Biden’s approval with young Americans has also been weak. Back in the spring, one of the top sources of information on young voters — the Institute of Politics at Harvard Kennedy School — found Biden’s approval rating at only 36% with 18-29 year olds. A possible contributor to Biden’s weak standing with these voters may include the economy and inflation — the aforementioned New York Times polls of swing states found that among 18-29 year olds who supported Biden in 2020 in these states, just 11% thought the economy was “excellent” or “good,” compared to 89% who said the economy was “poor” or “only fair.” This was a more pessimistic economic view than older cohorts of 2020 Biden supporters.
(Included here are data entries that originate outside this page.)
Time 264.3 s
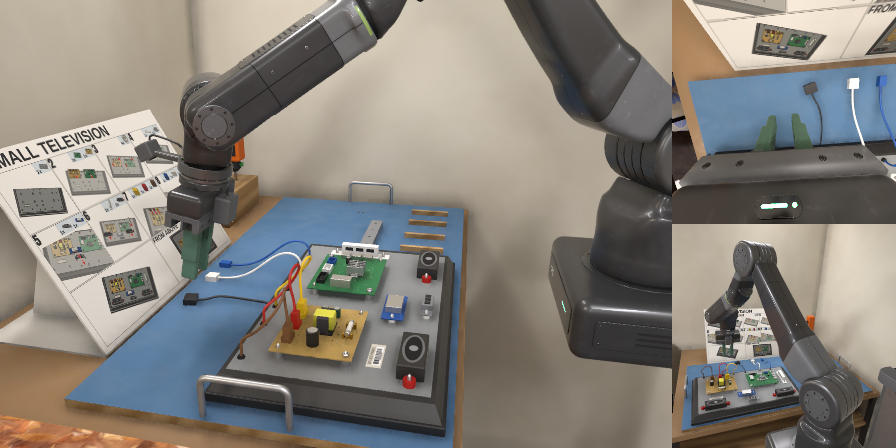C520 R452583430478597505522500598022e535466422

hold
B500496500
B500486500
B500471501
Other potential contributors could be Biden’s unsuccessful effort to forgive some student debt for tens of millions of Americans and, more recently, how Biden has handled the aftermath of the Hamas strike on Israel in early October (young people are likelier than the broader public to sympathize with the Palestinians instead of Israel).

Our own two cents is that we really doubt Trump would beat Biden with young voters, or even come that close to doing so, in an actual November 2024 election. But we also think Biden clearly has weaknesses with young voters — weaknesses that could be electorally fatal if they endure, given the highly competitive nature of modern presidential elections. Young voters could end up defecting to third party candidates at higher rates than older cohorts, and it’s also possible that some of these voters from what is already a lower-turnout group could just decide not to vote, which could have the effect of reducing whatever Biden’s margin with the group would be.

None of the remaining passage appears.